Senatör... MacGregor'ların avukatlık yaptıklarını sanırdım hep ama bu sefer karşıma Senatör olarak çıktı. Gerçi hukuk okumuş Alan ama Senatör ve başkanlığa oynuyor... Alan, düzenli, planlı programlı çalışan takımı elbiseli bir adam... Shelby ise aykırı, asi, kendine göre yaşayan ve plansız disiplinsiz bir kadın... Hani derler ya zıt kutuplar birbirini çeker diye bunu bu kitapta görüyoruz.
Alan'ın Shelby'e gönderdiği hediyelere bayıldım. Eee karşındaki kadın diğerlerinden farklıysa, farklı olan hediyeleri hak ediyor demektir. Ama kabul bir sepet çileğe bende tav olabilirdim :)
İlk beraber olduklarında, Alan hediye ettiği dondurulmuş domuzun adını öğrenince kahkaha attım. Güya Shelby'nin yatağına girecek tek MacGregor o dondurulmuş domuzdu. Bu arada domuzun adını MacGregor koymuştu Shelby.
Shelby'nin yaşlı korsan Daniel MacGregor'la tanışmaları harikaydı. Özellikle MacGregor evinde geçirdiği zaman da okumaya değerdi. Tipik İskoç klanlarının tavırları. Her ne kadar geçmişte kalmış olsa da günümüze yansıtıyorlar. Küçük bir bilgi olsun Shelby, Campbell kabilesinden Alan ise MacGregor... Bir yerde düşman kabilelerdenler. O satırlar harikaydı.
Okuduğum üçüncü Nora kitabıydı ve kadının yazımını gerçekten çok sevdim. Vıcık vıcık bir aşk yazmıyor, ayırıp barıştırmalara girmiyor, sadece aşk üzerine kurulu bir kitapta yazmıyor... Aile bağlarını, kardeş ilişkilerini de işlemesine bayılıyorum.
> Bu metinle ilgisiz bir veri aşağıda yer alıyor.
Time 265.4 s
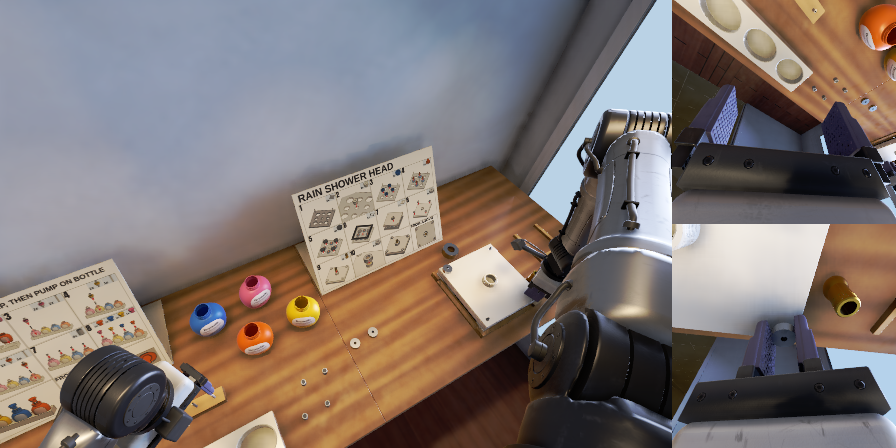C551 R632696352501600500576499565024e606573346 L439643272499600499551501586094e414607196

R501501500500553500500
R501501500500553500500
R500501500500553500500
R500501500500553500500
Ana karakterlerindeki ilişkiler de tamamen günlük hayatta karşımıza çıkacak sorunlar olması da daha keyifle okunur hale getiriyor kitaplarını... Ben seviyorum Nora'yı ve okumayanlara da tavsiye ediyorum okuyun. Özellikle MacGregor ailesi okumaya başlamak için harika bir seri.
Kitabın konusunu sizlerle paylaşıyorum:
"Shelby bir an durdu. “Sen İrlandalı olamazsın, değil mi?”
Alan başını hafifçe salladı. “İskoçyalıyım.”
“Yüce Tanrım! Ben de öyle...”
Bu kez şaşırma sırası Alan’daydı. Kadehini ona doğru kaldırarak “Eski düşmanlıklara o zaman…” dedi. “Hiç şüphem yok ki atalarımız birbirlerini gayda ağıtlarıyla boğazlamışlardır. Ben MacGregor klanındanım.”
Shelby'in yüzü aniden soldu “Sana vakit ayırdığımı büyükbabam Campbell bir bilse... Lânet olası, çılgın MacGregor’lar… Sen, sen Alan MacGregor, Massachusetts Senatörü değil mi?"
Çok eski yıllara dayanan aileler arası düşmanlık bile gerçek aşkın karşısında duramazdı. Alan MacGregor bunu Shelby Campbell’e ispatlamaya kararlıydı.
Shelby, yakışıklı Senatör MacGregor’a yoğun bir ilgi duyduğunu kabul ediyordu ancak ona âşık olma riskini göze alamıyordu. Çocukluğunda yaşadığı korkunç travma nedeniyle Shelby, kendi babasının ayak izlerini takip etmeye niyetli olan bir politikacıya âşık olamaz ve onunla asla evlenemezdi."